Intro to design systems

I have worked in the design area for 10 years now and my experience has taught me that good design is born out of need. My focus for quite some time has been software design and in particular design…

Smartphone

独家优惠奖金 100% 高达 1 BTC + 180 免费旋转




Want to learn how Viewstamped Replication works? Read this summary.

It presents an updated explanation of Viewstamped Replication, a replication technique that handles failures in which nodes crash. It describes how client requests are handled, how the group reorganizes when a replica fails, and how a failed replica is able to rejoin the group.

The Viewstamped Replication protocol, referred to as VR, is used for replicated services that run on many nodes known as replicas. VR uses state machine replication: it maintains state and makes it accessible to the clients consuming that service.

Some features of VR:

We can provide a simple proof for the above statement: in a system with f crashed nodes, we need at least the majority of f+1 nodes that can mutually agree to keep the system functioning.

A group of f+1 replicas is often known as a quorum.
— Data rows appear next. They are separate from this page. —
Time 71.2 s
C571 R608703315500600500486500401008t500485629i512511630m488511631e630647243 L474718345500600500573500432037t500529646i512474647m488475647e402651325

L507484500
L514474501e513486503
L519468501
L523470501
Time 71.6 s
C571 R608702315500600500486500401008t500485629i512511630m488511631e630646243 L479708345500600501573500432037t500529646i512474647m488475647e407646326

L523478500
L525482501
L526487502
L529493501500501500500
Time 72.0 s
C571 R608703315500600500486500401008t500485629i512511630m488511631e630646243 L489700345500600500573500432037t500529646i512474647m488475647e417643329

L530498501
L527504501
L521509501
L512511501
The protocol needs the quorum intersection property to be true to work correctly. This property states that:

VR architecture

The architecture of VR is as follows:

If all the replicas should end in the same state, it is important that the above condition is met.
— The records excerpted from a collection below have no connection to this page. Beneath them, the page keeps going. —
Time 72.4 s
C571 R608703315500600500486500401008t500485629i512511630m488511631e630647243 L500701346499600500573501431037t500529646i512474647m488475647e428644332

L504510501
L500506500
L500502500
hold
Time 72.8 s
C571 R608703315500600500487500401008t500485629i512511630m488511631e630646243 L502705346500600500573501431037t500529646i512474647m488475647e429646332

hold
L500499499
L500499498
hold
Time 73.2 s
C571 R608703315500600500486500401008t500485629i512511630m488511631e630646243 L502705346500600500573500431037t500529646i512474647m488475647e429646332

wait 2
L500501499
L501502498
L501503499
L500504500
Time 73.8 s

VR deals with the replicas as follows:

Primary: Decides the order in which the operations will be executed

Secondary: Carries out the operations in the same order as selected by the primary

What if the primary fails?

We consider the following three scenarios of the VR protocol:

The state maintained by each replica is presented in the figure above. Some points to note:

The client side proxy also maintains some state:

The normal operation of VR can be broken down into the following steps:

Usually the PREPARE message is used to inform the backup replicas of the committed operations. It can also do so by sending a COMMIT message.

To execute a request, a backup has to make sure that the operation is present in its log and that all the previous operations have been executed. Then it executes the said operation, increments its commit-number, and updates the client’s entry in the client-table. But it doesn’t send a reply to the client, as the primary has already done that.
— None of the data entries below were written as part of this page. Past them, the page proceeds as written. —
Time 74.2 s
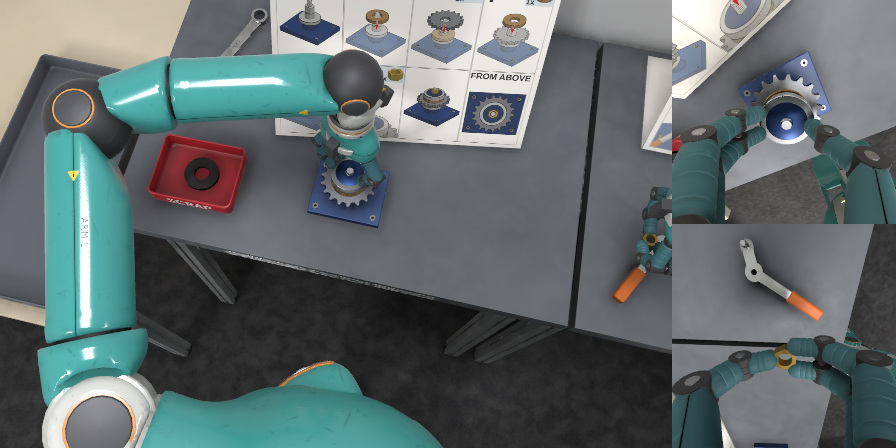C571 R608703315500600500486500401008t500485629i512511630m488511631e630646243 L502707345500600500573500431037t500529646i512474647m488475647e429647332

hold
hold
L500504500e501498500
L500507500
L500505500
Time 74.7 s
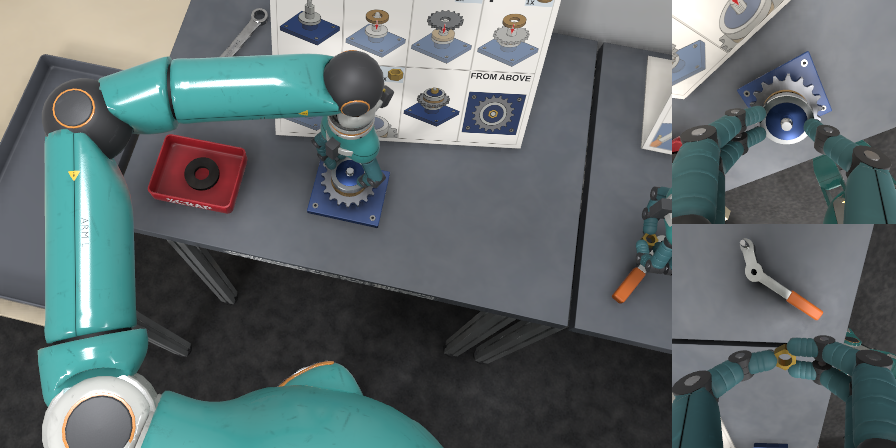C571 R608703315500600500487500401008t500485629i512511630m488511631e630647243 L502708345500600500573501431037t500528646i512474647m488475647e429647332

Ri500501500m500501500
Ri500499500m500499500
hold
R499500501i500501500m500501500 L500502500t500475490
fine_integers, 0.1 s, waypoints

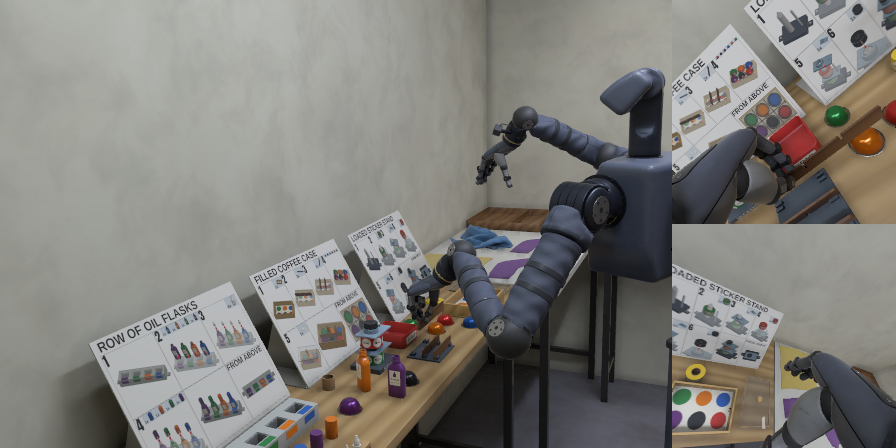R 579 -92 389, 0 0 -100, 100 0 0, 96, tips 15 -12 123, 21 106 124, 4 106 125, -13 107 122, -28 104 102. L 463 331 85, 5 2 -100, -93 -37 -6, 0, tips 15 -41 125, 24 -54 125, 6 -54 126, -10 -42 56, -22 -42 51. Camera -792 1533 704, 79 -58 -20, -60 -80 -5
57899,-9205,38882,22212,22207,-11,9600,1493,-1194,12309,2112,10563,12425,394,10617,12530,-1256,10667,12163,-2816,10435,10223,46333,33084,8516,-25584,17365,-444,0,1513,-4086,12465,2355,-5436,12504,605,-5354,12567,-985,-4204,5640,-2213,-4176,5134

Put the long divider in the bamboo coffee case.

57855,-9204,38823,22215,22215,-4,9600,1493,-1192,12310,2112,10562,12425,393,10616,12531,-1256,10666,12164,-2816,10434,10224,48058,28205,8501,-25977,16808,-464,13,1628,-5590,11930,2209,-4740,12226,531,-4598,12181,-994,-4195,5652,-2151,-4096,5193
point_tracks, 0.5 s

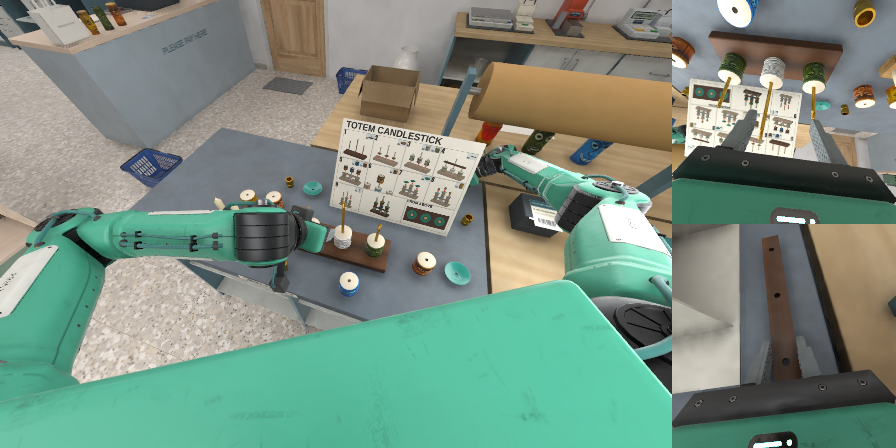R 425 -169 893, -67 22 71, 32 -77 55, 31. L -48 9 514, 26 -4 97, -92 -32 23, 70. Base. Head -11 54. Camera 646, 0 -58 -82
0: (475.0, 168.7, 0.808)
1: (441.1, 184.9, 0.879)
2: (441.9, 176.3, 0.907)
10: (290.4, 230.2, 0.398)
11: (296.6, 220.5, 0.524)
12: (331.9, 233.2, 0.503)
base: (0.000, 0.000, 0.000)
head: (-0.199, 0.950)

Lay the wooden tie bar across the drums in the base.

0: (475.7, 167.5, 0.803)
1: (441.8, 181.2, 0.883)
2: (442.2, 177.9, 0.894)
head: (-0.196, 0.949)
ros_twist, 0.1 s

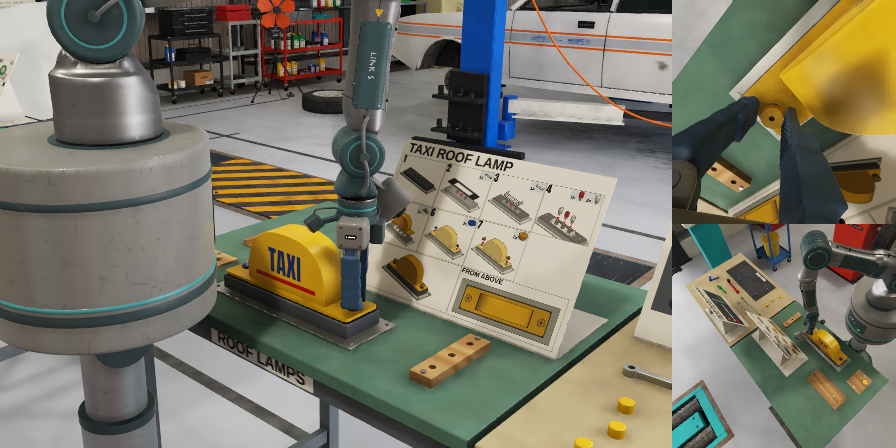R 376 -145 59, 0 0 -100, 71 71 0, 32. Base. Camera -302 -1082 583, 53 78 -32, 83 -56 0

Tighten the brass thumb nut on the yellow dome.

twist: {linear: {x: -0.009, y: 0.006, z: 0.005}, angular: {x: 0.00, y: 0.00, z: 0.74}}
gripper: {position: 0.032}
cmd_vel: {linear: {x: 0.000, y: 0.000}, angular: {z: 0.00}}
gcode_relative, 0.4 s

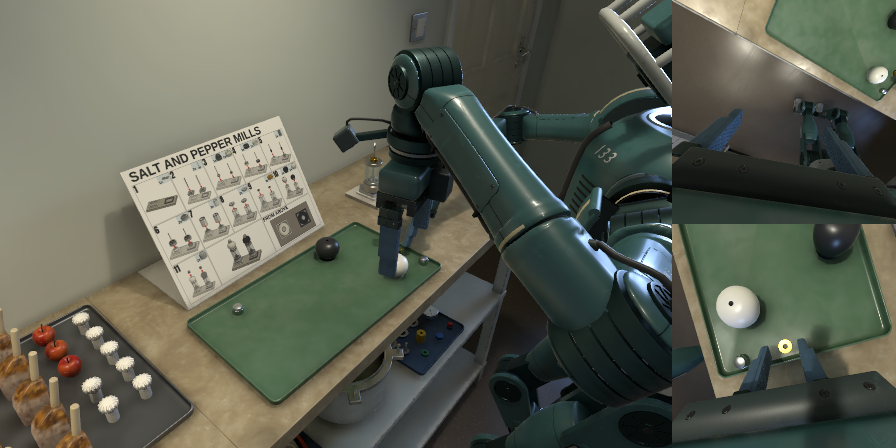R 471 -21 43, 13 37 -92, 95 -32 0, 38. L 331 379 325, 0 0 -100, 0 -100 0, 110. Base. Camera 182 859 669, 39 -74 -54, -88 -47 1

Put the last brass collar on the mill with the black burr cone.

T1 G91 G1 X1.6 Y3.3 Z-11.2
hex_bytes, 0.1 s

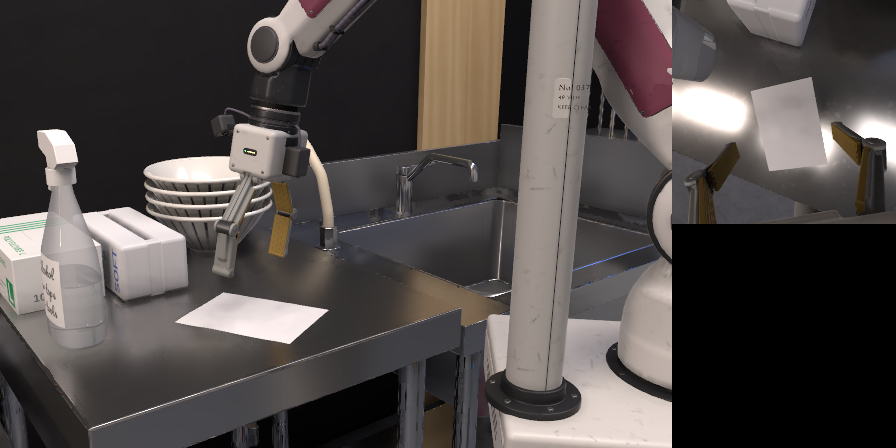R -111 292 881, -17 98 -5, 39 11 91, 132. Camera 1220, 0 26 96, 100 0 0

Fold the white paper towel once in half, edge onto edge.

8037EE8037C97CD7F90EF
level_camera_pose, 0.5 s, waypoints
There is no leader election in this protocol. The primary is selected in a round robin fashion. Each member has a unique IP address. The next primary is the backup replica with the smallest IP that is functioning. Each number in the group is already aware of who is expected to be the next primary.

Every executed operation at the replicas must survive the view change in the order specified when it was executed. The up-call is carried out at the primary only after it receives f PREPAREOK messages. Thus the operation has been recorded in the logs of at least f+1 replicas (the old primary and f replicas).

To make the view change operation more efficient, the paper describes the following approach:

The replica should not “forget” anything it has already done. One way to ensure this is to persist the state on disk — but this will slow down the whole system. This isn’t necessary in VR because the state is persisted at other replicas. It can be obtained by using a recovery protocol provided that the replicas are failure independent.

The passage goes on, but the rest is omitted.